1991 Berkshire Hathaway annual letter
Some reading and listening over the past quarter
“When Genius Fails” – Roger Lowenstein
It’s a wonderful story of the rise and fall of Long Term Capital Management. I attached my notes here.
When Genius Fail – Vinh Nguyen notes
“Facebook: The inside story” – Steven Levy
Following Mr Levy’s book on Google – “In the plex” I was super excited to read his story on Facebook. My notes are attached here.
Facebook: The inside story – Vinh Nguyen notes
It’s the engineering culture that creates these behemoths. Constantly adding useful features that drive user engagement is the key to garner eyeballs. A sound engineering culture (and it almost has gotta come from the top, in this case Mr Zuckerberg) enables this.
2019 Berkshire Hathaway Annual Letter
Never fail to be the most anticipated CEO annual letter.
https://www.berkshirehathaway.com/letters/2019ltr.pdf
Bill Gates on Ted Talk speaking about Covid-19.

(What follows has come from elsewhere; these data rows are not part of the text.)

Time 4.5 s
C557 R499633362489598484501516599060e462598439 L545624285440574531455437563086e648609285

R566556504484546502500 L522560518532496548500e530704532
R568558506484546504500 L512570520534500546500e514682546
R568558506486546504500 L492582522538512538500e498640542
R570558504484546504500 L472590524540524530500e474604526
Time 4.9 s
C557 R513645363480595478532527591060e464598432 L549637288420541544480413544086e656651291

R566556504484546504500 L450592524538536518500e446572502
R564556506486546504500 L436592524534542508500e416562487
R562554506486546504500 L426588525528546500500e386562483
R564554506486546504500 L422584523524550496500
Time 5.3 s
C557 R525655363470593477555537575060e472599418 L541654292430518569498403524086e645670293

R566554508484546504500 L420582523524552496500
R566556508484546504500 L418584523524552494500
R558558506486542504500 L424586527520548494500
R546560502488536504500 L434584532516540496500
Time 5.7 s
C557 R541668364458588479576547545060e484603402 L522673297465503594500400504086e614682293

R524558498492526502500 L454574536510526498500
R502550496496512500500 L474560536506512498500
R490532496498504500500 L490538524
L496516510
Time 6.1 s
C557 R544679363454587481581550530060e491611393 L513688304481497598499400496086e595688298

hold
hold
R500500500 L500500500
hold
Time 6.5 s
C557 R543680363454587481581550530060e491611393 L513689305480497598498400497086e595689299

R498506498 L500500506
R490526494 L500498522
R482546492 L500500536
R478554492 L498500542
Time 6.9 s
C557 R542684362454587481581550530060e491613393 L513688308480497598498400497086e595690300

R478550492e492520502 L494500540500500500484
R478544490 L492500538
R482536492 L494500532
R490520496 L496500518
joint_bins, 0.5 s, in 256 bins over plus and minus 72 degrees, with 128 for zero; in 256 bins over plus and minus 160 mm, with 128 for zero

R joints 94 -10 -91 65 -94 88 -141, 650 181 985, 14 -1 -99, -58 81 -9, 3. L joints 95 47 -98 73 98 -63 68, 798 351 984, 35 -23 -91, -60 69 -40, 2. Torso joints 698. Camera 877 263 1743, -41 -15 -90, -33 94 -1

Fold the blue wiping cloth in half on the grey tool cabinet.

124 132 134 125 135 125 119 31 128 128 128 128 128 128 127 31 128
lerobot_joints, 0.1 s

I posted my notes on Bill Gates talk on FB:
“Just what the doctor ordered!
Few lessons:
- Contagious but not as deadly
- Testing, testing, testing (on the symptomatic)
- Right equipment for nurses and doctors
- Isolation
- “Herd immunity is meaningless until you affect half of the people”
- “Extreme shutdown” (unless you got number 2 right)
- “to keep it below 1% of population, it’s really only two things: testing and isolation”
- Economy: “bringing money back is more of a reversible thing than bringing people back to life”
- Therapeutic – “Out of the top 20 or so candidates, probably 3 or 4 of them will work out at different stages of the disease to reduce the respiratory distress”
- Antibodies of the recovered: “compared to drug that we can make on high volume, logistically it’s hard to scale the numbers”
- “the wild card is how the developing countries deal with this”
AlphaGo movie
I was actually in tears watching this movie. It’s sensational.